Dr. Larissa Niemeyer
About the Author

Larissa Niemeyer is a medical doctor and PhD candidate in the Department of Child and Adolescent Psychiatry at the Central Institute of Mental Health in Mannheim, Germany and her doctoral thesis focuses on reasons for non-adherent behavior in adolescents with psychiatric disorders.

1) Definition

Schizophrenia is a severe and chronic mental disorder. It is characterized by disturbance in thought, perception and behavior. The symptoms have a negative impact on most functions and social interactions of the individual suffering from it. Schizophrenia does not imply a “split personality” or dissociative identity disorder, as is often wrongly labeled in the public.

2) Description

Schizophrenia symptoms

People suffering from Schizophrenia have periods in their life where it seems they have lost touch with reality. They also experience the world differently than people around them. Schizophrenic symptoms are divided into two groups: positive and negative symptoms. Positive symptoms are the ones that look “strange” or “odd” to other people. They include paranoia and delusions as well as hallucinations of different kinds (i.e. optic, acoustic, sensory). A person might hear or see things no one else can or be completely sure that they are a superhero, Jesus or a spy saving the world. These thoughts and perceptions are as real to them as sitting on a chair and reading this blog post is to you.

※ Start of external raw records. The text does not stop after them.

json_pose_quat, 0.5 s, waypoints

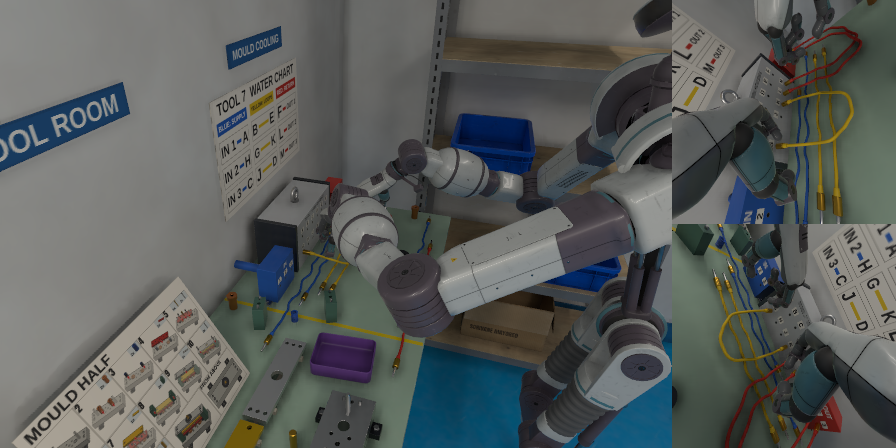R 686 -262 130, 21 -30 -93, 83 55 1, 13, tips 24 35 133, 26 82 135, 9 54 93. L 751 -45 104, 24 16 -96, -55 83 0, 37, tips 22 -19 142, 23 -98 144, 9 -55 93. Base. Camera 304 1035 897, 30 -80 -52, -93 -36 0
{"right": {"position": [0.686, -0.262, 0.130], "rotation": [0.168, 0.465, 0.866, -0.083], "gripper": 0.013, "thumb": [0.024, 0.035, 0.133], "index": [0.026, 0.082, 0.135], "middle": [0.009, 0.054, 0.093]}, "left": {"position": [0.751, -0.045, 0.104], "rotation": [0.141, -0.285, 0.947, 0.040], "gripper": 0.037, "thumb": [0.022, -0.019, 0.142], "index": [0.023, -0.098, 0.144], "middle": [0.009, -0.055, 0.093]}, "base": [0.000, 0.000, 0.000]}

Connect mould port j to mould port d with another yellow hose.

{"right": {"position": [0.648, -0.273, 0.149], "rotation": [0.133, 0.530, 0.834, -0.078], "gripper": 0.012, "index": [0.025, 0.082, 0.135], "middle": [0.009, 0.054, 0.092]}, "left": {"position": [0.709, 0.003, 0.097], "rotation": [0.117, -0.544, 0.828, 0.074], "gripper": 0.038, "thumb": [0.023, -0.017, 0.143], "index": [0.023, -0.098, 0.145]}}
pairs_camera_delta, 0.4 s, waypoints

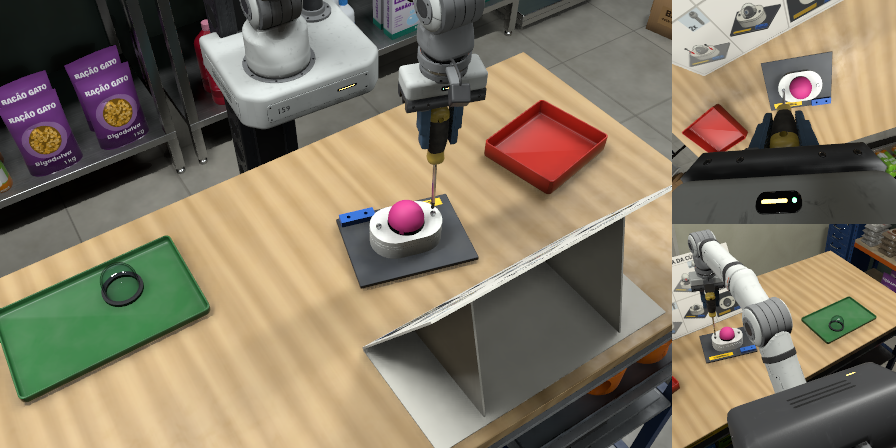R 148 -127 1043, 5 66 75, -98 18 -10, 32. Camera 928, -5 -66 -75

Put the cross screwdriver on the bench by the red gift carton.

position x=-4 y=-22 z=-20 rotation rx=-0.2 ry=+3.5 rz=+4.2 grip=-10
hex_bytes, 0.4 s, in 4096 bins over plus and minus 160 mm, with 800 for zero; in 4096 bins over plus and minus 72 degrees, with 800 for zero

Negative symptoms include reduced social interaction, diminished emotional expression, flat affect and lack of motivation/pleasure. Often, these negative symptoms precede the positive ones.

Signs of schizophrenia

With schizophrenia in adolescents, parents often report a change of behavior in their children. Their school grades might slip, they might suddenly become very disorganized or may choose to spend less time with their friends without a plausible reason. Early-onset schizophrenia typically occurs between the ages of 13 and 18.

Types of schizophrenia

The Diagnostic and Statistical Manual of Mental Disorders, Fifth Edition (DSM-5) no longer differentiates between subtypes of schizophrenia, given their overlapping characteristics and similar treatment.

Schizophrenia medication

Antipsychotic medication is the first-line treatment for schizophrenia. Antipsychotics are a class of medication usually effective in relieving symptoms of psychosis in the short term. There are first- and second-generation drugs (also called typical and atypical), which both block receptors in the brain’s dopamine pathways. Atypical antipsychotics also act on serotonin receptors and generally have a better side-effect profile.

Schizophrenia causes

As of right now, researchers haven’t understood the causes of schizophrenia. There are however different recognized factors that have been established to partly play a role in the disorder’s development. One of the most significant risk factors is genes. In twin-studies, researchers found that if one identical twin sibling has schizophrenia, the other has a 1 in 2 chance of developing it. This is also the case if the twins are raised separately. In comparison, the risk for disease is 1 in 100 in the general population. Furthermore, it is believed that low levels or imbalances of certain chemicals in the brain, in particular dopamine, play a role in the development of schizophrenia. Additionally, the use of recreational drugs (i.e. cannabis, cocaine, LSD and amphetamines) may trigger symptoms of schizophrenia in people who are more at risk.

If you think that you or a person you know is showing signs of schizophrenia, please seek out help and immediate treatment. The earlier the disorder is recognized and treated, the higher the chance that symptoms will reduce and eventually vanish.